Он написал что-то в блокноте, оторвал листок и протянул собеседнику. Тот взял и, не взглянув, спрятал во внутренний карман пиджака.
— Он француз. Выйти на него можно через некоего майора Савари из шестого отдела главного управления внешней безопасности. Можете говорить с ним напрямую.
— Вы ему полностью доверяете?
— Он давно сотрудничает с нами. Наладил морскую транспортировку грузов, которая оказалась весьма полезной.
— То есть?
— У него есть возможность беспрепятственно вывозить из Франции товары, которые представляют для нас интерес. Если вы встретитесь и он вам поверит, то сам скажет, на что можно рассчитывать.
— И что же движет этим человеком?
— Деньги, — усмехнулся Каддафи. — Деньги и сознание, что начав работать для нас, он уже не может эту работу бросить.
Ханиф не улыбнулся в ответ.
— Аллах да пребудет с вами, — только это он и произнес, поднявшись, чтобы уйти. Будто и не было никакого разговора.

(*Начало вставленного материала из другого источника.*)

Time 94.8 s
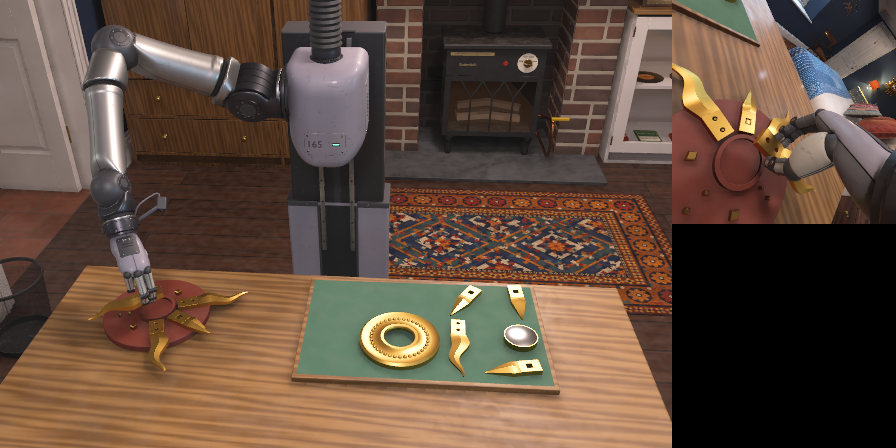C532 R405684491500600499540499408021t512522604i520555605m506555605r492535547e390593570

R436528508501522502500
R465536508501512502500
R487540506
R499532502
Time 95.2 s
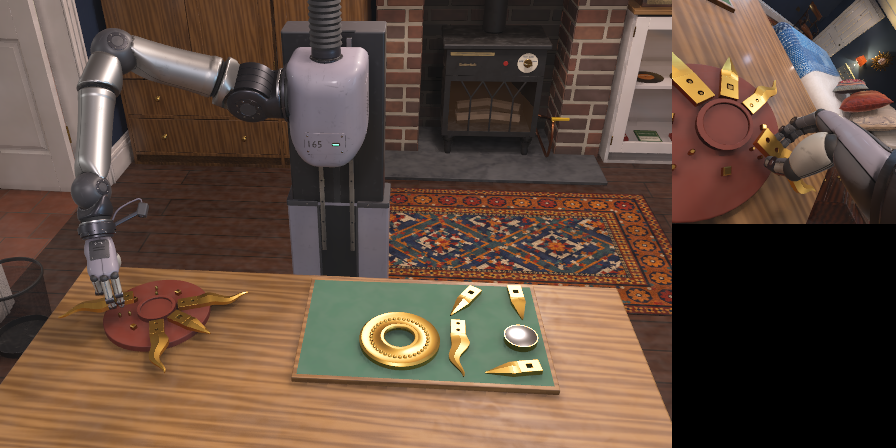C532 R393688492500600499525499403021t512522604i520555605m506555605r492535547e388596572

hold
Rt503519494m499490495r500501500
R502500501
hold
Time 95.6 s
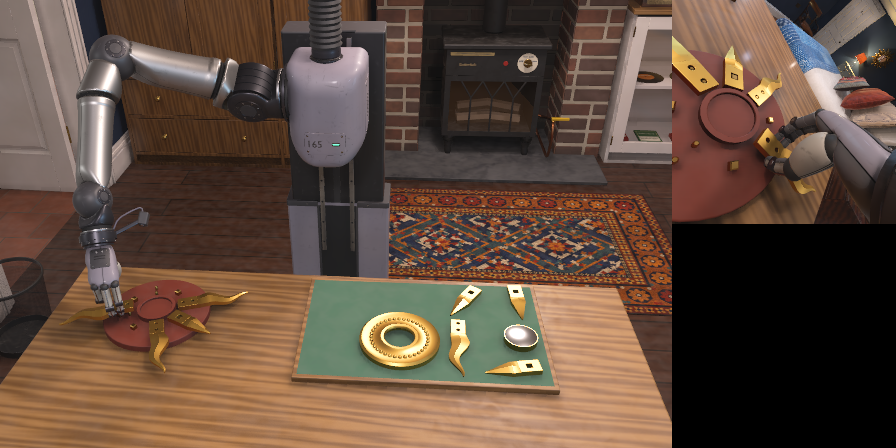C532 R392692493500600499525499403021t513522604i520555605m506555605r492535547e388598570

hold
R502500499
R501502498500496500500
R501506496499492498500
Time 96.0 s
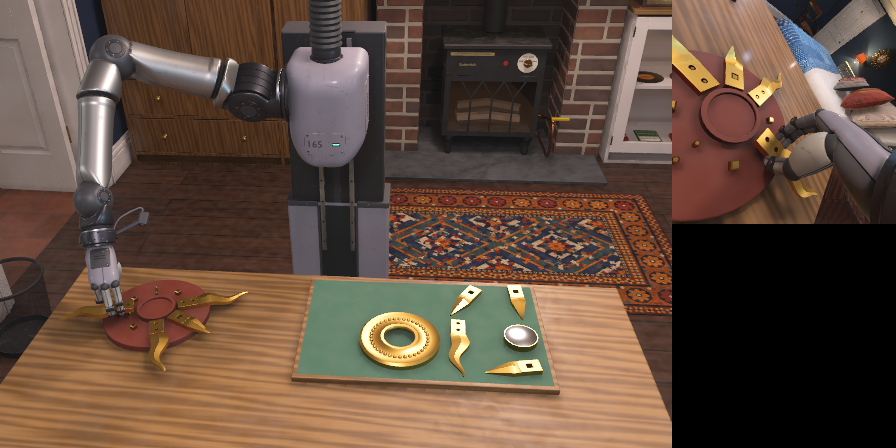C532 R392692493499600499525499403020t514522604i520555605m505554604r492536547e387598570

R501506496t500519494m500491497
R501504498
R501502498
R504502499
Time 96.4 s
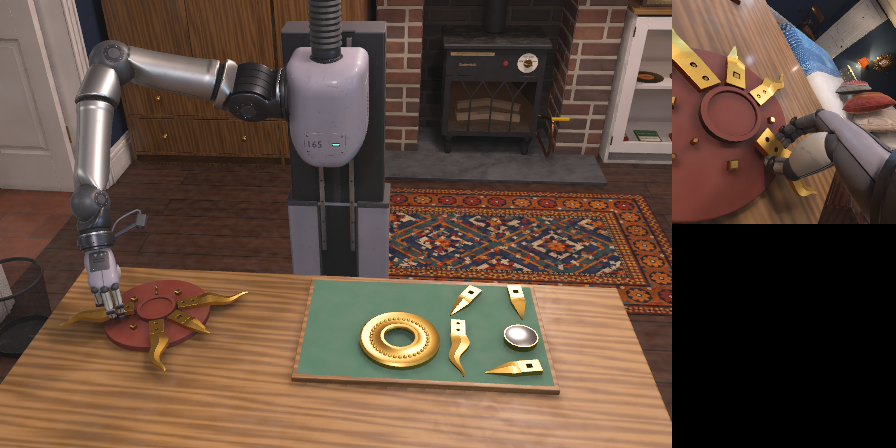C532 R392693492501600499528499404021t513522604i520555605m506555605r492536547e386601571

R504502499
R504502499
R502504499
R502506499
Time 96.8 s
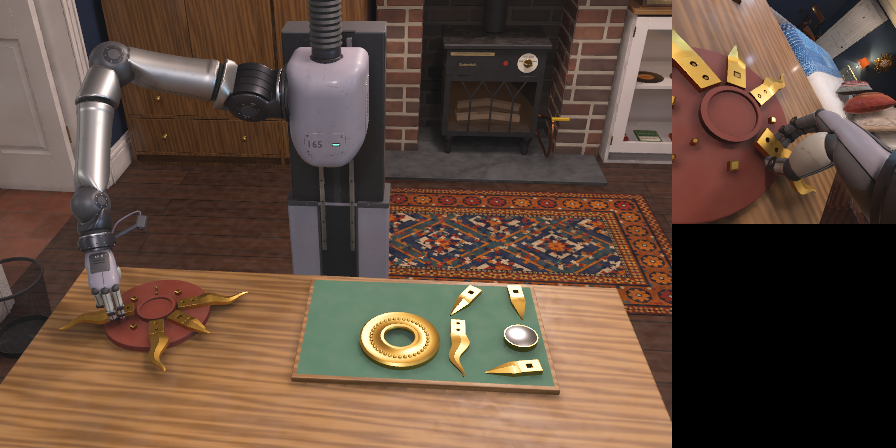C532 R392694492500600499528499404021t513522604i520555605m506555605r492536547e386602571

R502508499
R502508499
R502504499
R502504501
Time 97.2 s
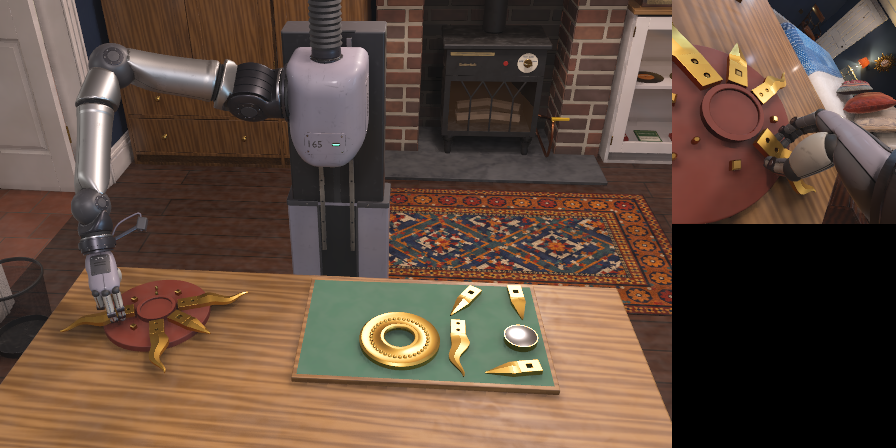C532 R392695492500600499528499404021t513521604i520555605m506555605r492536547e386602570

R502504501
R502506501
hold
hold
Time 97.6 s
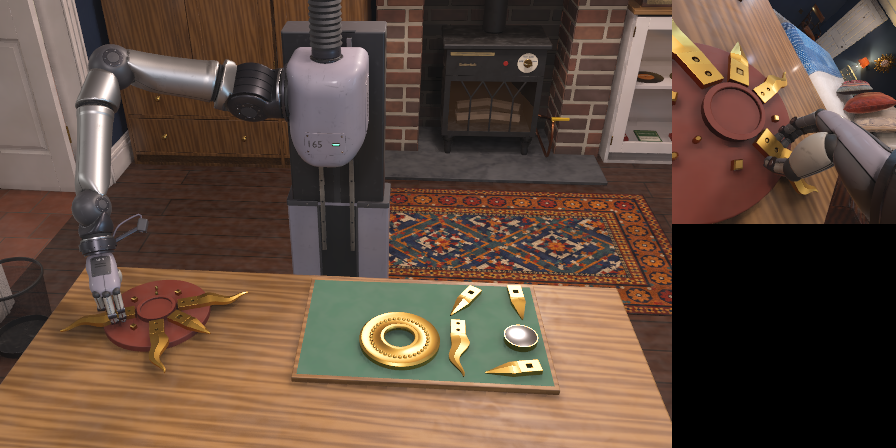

— А все-таки, — спросил Каддафи, тоже вставая, — каким образом вы докажете сионистам, что спрятали в городе атомную бомбу, что она действует и что вы готовы ее взорвать? Это ведь не одна, а целых три задачи.
— Все это продумано в деталях. Полагаю, вы не станете настаивать, чтобы я объяснил?
— Не стану.
Каддафи хлопнул в ладоши, и тут же появился адъютант. Он козырнул, выслушав краткий приказ, и проводил гостя на свет Божий.
Глава 11
Атмосфера в посольстве Израиля на улице Рабле была накалена. Несчастье, происшедшее неделю назад, все еще давило на всех. Не утихал гнев против французов, но за ним крылось и сознание собственной вины. Посол считал, что его сотрудники не проявили достаточной настойчивости, договариваясь с французским министерством иностранных дел о предоставлении надежно защищенного автомобиля, а сотрудники, в свою очередь, полагая, что несчастья не случилось бы, не трать посол столько времени на приобретение друзей в разных там изысканных кругах общества, вместо того чтобы налаживать добрые отношения с этим же самым министерством. К чувству вины, стыда и горечи добавлялось еще ощущение собственного бессилия — ведь посольство лишь рупор, оно выражает то, что говорится в Иерусалиме. Люди в посольстве вынуждены были облекать свои чувства в любезные слова и выслушивать осторожные рекомендации от тех, кто имел право эти рекомендации давать. Такая обстановка угнетала, действовала на нервы. И вследствие общей подавленности, неопределенности, невозможности высказаться прямо, почти ничего из того, что велено было делать, не выполнялось.